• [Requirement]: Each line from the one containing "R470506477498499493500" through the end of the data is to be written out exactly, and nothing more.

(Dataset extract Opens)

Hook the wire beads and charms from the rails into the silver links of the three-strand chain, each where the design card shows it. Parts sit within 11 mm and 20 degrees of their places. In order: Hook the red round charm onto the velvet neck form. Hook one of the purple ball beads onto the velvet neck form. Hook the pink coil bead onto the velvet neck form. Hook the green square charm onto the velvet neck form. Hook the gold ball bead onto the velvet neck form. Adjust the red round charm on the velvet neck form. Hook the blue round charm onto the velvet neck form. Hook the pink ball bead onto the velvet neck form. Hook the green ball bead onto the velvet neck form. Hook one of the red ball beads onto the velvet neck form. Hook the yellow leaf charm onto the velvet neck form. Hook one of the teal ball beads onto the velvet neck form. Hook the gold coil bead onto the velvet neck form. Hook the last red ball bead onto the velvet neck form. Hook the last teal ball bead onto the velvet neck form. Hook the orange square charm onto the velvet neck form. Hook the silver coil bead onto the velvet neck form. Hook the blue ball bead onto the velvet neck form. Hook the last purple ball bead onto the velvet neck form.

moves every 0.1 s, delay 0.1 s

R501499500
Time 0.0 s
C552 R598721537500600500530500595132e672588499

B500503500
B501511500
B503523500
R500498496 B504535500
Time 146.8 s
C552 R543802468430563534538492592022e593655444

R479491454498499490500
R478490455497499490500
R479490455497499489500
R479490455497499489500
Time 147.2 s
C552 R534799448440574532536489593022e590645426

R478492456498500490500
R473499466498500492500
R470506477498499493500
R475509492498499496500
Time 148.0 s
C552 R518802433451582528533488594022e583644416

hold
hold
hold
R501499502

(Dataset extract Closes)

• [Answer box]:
R470506477498499493500
R475509492498499496500
Time 148.0 s
C552 R518802433451582528533488594022e583644416

hold
hold
hold
R501499502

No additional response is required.